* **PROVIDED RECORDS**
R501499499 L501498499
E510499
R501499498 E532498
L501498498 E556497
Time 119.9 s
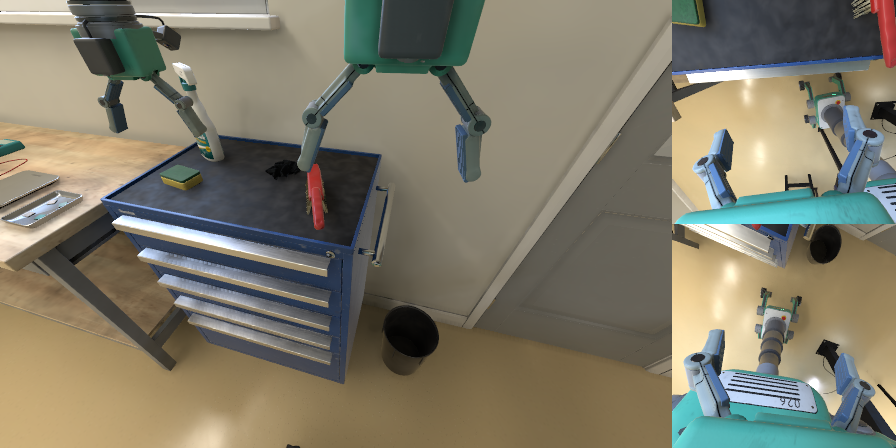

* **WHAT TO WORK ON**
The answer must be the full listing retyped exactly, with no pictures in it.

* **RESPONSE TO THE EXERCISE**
R501499499 L501498499
E510499
R501499498 E532498
L501498498 E556497
Time 119.9 s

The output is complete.